Secondary Outcome Measures

Name	Time	Method
The Percentage of Participants Achieving Complete Hematological Remission at Week 32	32 Weeks	Complete Hematological Remission at Week 32 was defined as any participant who achieved hematocrit control with a platelet count less than or equal to 400 X 10\^9/L and a white blood cell count less than or equal to 10 X 10\^9/L.
The Percentage of Participants Who Achieved Durable Spleen Volume Reduction at Week 48	48 Weeks	Durable Spleen Volume Reduction was defined as a participant who achieved at least 35% reduction from baseline in spleen volume at Week 32 and maintained that response 48 weeks after randomization.
The Percentage of Participants Achieving a Durable Complete or Partial Clinicohematologic Response at Week 48	48 Weeks	Durable Complete or Partial Clinicohematologic Response was defined as any participant who achieved complete or partial clinicohematologic response per the European LeukemiaNet modified criteria for response in polycythemia vera at Week 32 and maintained that response 48 weeks after randomization.
Duration of the Absence of Phlebotomy Eligibility	256 Weeks	Duration of the absence of phlebotomy eligibility is defined as the time from the first occurrence of absence of phlebotomy eligibility until the date of the first documented progression.
The Percentage of Participants Achieving a Durable Primary Response at Week 48	48 Weeks	Durable Primary Response was defined as any participant who achieved the primary outcome measure and who maintained their response up to 48 weeks after randomization.
The Percentage of Participants Who Achieved a Durable Hematocrit Control at Week 48	48 Weeks	Durable Hematocrit Control was defined as any participant who achieved phlebotomy eligibility independence from Week 8 to Week 32 and maintained hematocrit control up to 48 weeks after randomization.
Duration of Reduction in Spleen Volume	256 Weeks	Duration of spleen volume reduction is defined as the time from the first occurrence of a \>=35% reduction from baseline in spleen volume until the date of the first documented progression.
The Percentage of Participants Who Achieved a Durable Complete Hematological Remission at Week 48	48 Weeks	Durable Complete Hematological Remission was defined as any participant who achieved Complete Hematological Remission at Week 32 and maintained their response up to 48 weeks after randomization.
Estimated Duration of the Primary Response	Through study completion, analysis was conducted when all participants had completed the Week 80 visit or discontinued the study	Duration of the primary response is defined as the time from the first occurrence when both components of the primary endpoint are met until the date of the first documented disease progression (end of response).; Kaplan-Meier estimates are provided for duration of primary response.
The Percentage of Participants Who Achieved Overall Clinicohematologic Response at Week 32	32 Weeks	Overall Clinicohematologic Response is defined as any participant who achieved a complete or partial clinicohematologic response per the European LeukemiaNet modified criteria for response in polycythemia vera (PV).

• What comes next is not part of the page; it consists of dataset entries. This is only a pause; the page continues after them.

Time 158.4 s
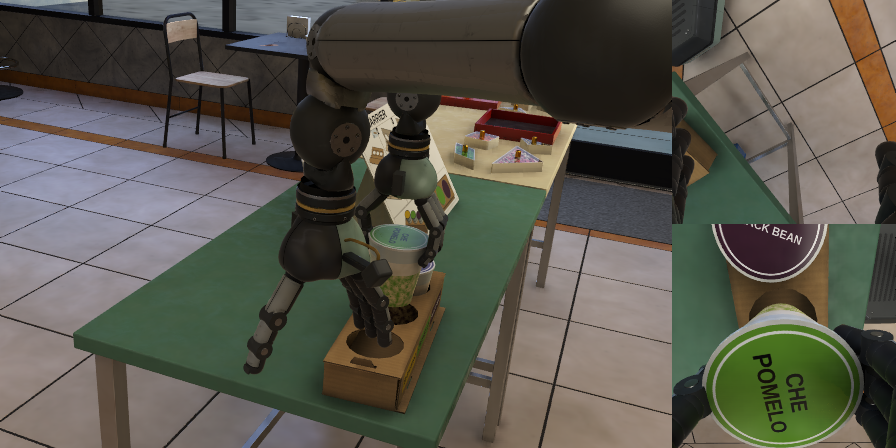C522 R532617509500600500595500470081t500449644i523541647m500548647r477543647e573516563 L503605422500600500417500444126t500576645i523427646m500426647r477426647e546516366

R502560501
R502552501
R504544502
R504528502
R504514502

A Complete Response (CR) is defined as: hematocrit control, spleen volume reduction at least 35% from baseline, platelet count less than or equal to 400 x 10(9)/L, and white blood cell count less than or equal to 10 x 10(9)/L. A Partial Response (PR) is defined as hematocrit control or response in all 3 of the other criteria.

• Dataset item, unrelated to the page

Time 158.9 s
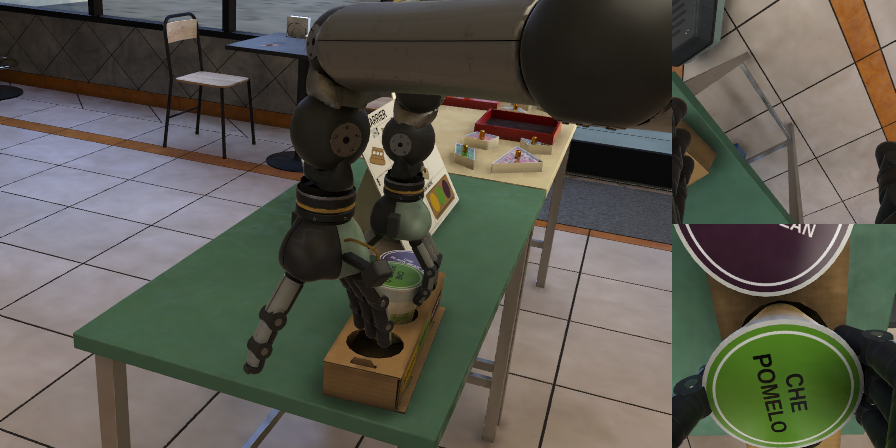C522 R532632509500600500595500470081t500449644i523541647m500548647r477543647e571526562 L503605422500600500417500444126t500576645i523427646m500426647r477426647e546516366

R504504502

Estimated Duration of the Complete Hematological Remission	Through study completion, analysis was conducted when all participants had completed the Week 80 visit or discontinued the study	Duration of the complete hematological remission is defined as the time from the first occurrence of complete hematological remission until the date of the first documented progression (end of response).; Kaplan-Meier estimates are provided for duration of complete hematological remission.
Duration of The Overall Clinicohematologic Response	256 Weeks	Duration of the overall clinicohematologic response was defined as the time from the first occurrence of complete response (CR) or partial response (PR) until the date of the first documented disease progression.